Hillman: Well, I think, you know, to be ahead of the crowd -- I mean if I'm
going to be light about it -- then the best thing you could be today is to be a
Marxist. No one -- there isn't a Marxist left in Eastern Europe, there isn't a
Marxist anywhere -- no one will stand...I wanted to write a piece the other day
and say, "Yes, I'm Red!!" (laughs)
All the values that Marxism held have been jettisoned. And there were real
values in there. There were the values, for example, of class consciousness --
awareness of class -- which in America we don't want to be aware of. And class
is terribly important. "Baraka," Leroi Jones, said the other day, I was told,
"Listen, Brothers, this is not about black and white, O. J. Simpson. This is
about poor and rich." In other words, the people who stood up and cheered that
O.J. got free. And then he said, "Listen Brothers, and Sisters, O.J.'s not going
to show up, didn't show up in your neighborhood for twenty-five years---and he's
not going to show up now in your neighborhood.
Meaning this is a question of rich and poor. This is a class question. And I
think, to use "Red," or "Marxist" thinking, and I'm not up on it, but my idea of
it is that nothing could work better for the ruling class than to divide the
lower class by turning them against each other. This is a classic mode,
political mode! So, that's what we have. We have the whites turned against the
blacks, the blacks turned against the whites. They have exactly the same
interests, which is to control the corporate world in some way or another. To
get back into the action. But instead, they turn against each other. Who does
that suit? That suits the upper class, the ruling class, the rich. So I see much
more -- I mean this sounds ridiculous for a Jungian psychologist to be talking
this way -- but I see the way of looking at a lot that goes on today -- it would
be good to put back on a pair of Marxist glasses.
Another reason for this is the Marxist idea that capitalism can only survive by
its last phases, which is through war material. Producing. Having wars and
producing useless goods, which are not good for the people. That's what we're
doing. The biggest part of the budget is still the defense budget. We've got no
enemies anywhere. And it's still space shots. The spin-off of the trickle-down
from them is so remote, but it keeps all the constituencies voting, because
they've got a little piece of the defense industry, everywhere in the country.
Look at that through Marxist glasses. This was all said fifty years ago, a
hundred years ago, the way we are -- the way the country is functioning was
predictable according to Marx's view of capitalism.

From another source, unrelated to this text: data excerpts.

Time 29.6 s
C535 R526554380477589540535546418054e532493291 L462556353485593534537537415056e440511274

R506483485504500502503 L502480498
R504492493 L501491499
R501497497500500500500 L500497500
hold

Capen: So, where is the Left at this point? Is there a Left? How does one, how
does this mass of people become revived? You know, the term, the handle, "Left,"
is about the best you can find, I guess; but it doesn't really say what people
who would band together in this matter are all about...nevertheless --
Hillman: The Left? Right now, I read just recently that the unions are waking up
again. But if you would -- Did you see that? There's an election out: a man has
come in to run the AFL and the CIO.
It's a guy named [John] Sweeney, I think. But they said it may be necessary to
do insurrection in order to---in order to get justice, we may have to use
injustice. Things like that. Those are revolutionary sentences that you haven't
heard around here for how long? And he's the man who shut down the bridges
around D.C. There was a labor strife going on a year ago, and he shut the
bridges down, preventing people from moving in and out of the city. So he's an
activist. The Unions have lost all influence and, again, there's a tradition of
American spirit in the Unions. Their songs. There's great poetry about the
Unions. Go back into the '30s, the '20s, the beginning of the century. All of
that got wiped out. So there's some Left there. There's a little bit of the Left
left there.
Where else is the Left? See, the Left also turned away from Marxism, doesn't
even want to use the term, because that's outdated, that's means you're a
Stalinist, or a communist, or a, you know -- this dysfunctional system over in
Eastern Europe. Agreed! That's the way the Right Wing gets you: it says,
"Christ, you're a Marxist! Look how fucked up they were in Eastern Europe."
Of course they were. That isn't the point. The point is that Marxism is
essentially a Western -- Marx was a German, a Jew, and lived in England. It's a
Western set of ideas that belong in our world. We shouldn't have exiled it into
Communist China or somewhere. It belongs in ours! (laughs) Not Ho Chin Min's
world. It's our world! And it's a critique of our world. It's an insight into
the destructiveness of American -- of Western capitalism. That's the thing we
need to wake up to. In that sense, I'm a Marxist.
Capen: Maybe the intentions of Communism and the intentions of unions in America
fell for the same reasons, i.e., corruption. The system never really worked the
way it was intended to.
Hillman: Yeah. And usually the ruling class co-opts its enemies. The British did
it by giving them titles and knighting them. The old kings in the Middle Ages
gave them land and gave them, you know, made them whatever they wanted to be.
And the knights and baronies and so on were ways of keeping potential rivals
pacified. Then the British even gave their rebels in Africa, people who fighting
against them, gave them titles and brought them to England -- you know, that was
a way... The unions got bought by Capitalism, too. That was one of the reasons
they became ineffective and corrupt, yes.